To me it seems like this is an isolated attack that won’t amount to much even in a worst case scenario of full conviction for whatever Amaya is being investigated for. The big danger of course is Amaya’s Canadian revenues. The Canadian regulatory environment being notoriously grey and Amaya being headquartered there, any sudden move by the Canadian legislature to pull an equivalent of the Unlawful Internet Gambling Enforcement Act (UIGEA) that chased 888 out of the US market and gave it a severe beating would be a catastrophe.
This isn’t likely to happen. First, though this is an example of corporatism where Big Business teams up with Big Government, Amaya is now in bed with Loto-Québec, a government gambling agency, in a deal to work with Amaya and block Amaya’s competition. We don’t know the exact details yet, but Amaya, which doesn’t normally come out in favor of government-imposed gaming restrictions, is certainly all for government-imposed gaming restrictions when they restrict its own competitors but not itself. You can’t blame Amaya, even though it’s hypocritical. When the government centralizes and allows fractional reserve lending for example, you can’t blame a bank for loaning out 90% of your demand deposits when all the other banks are doing it, too.
Amaya’s recent divestiture from its Diamond Game lottery division could have been seen as a mistake because it severs the ties it had with the Canadian government through public lotteries and perhaps opens it up to legislative attack, the deal with Loto-Québec dispels that. Amaya will use the proceeds of the upcoming spinoff IPO to pay off debt, (hopefully not buy its own shares), which it really needs to do as soon as possible and as much as possible.

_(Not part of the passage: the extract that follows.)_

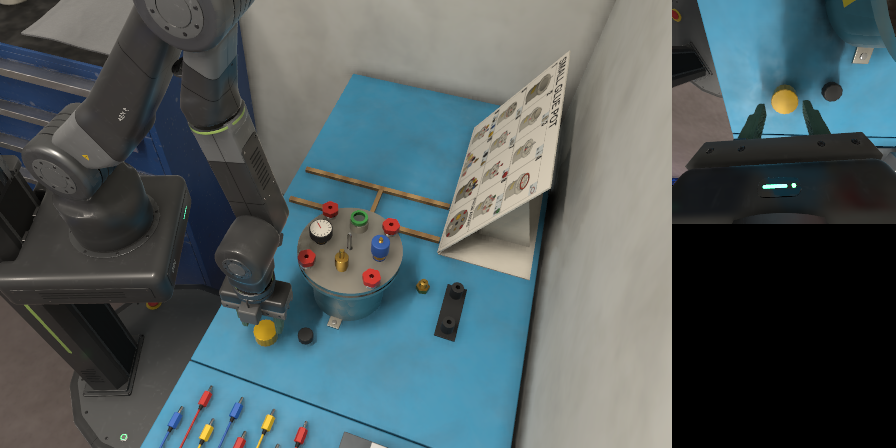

Regarding Amaya’s debt risk, it is substantial. As of its last report, it admitted that a 1-point increase in interest rates would affect its earnings by $17M. Amaya lost $7.5M in 2014, so it cannot afford that on a long term basis. However, there are signs that Amaya is protecting itself of late. Swap agreements were cemented on March 16 which allow Amaya to pay a fixed average rate of 4.6% in synthetic Euro-denominated debt to replace $1.74B in first lien USD debt it took on in August 2014. The agreement goes out 5 years, and it is a very smart move.
Amaya’s debt is still high, but the fact that that they entered this hedge for such a substantial portion of it is a very good sign. Together with the fact that they have $425M in cash and are about to make even more from the Diamond Game spinoff, liquidity looks good medium term.
So in the end, this AMF investigation is a distraction, Amaya’s Canadian market will probably not be suddenly destroyed by the Canadian government considering its deal with Loto-Québec, and Amaya’s debt risk is gradually being lowered. The biggest remaining question is can Amaya lower it fast enough?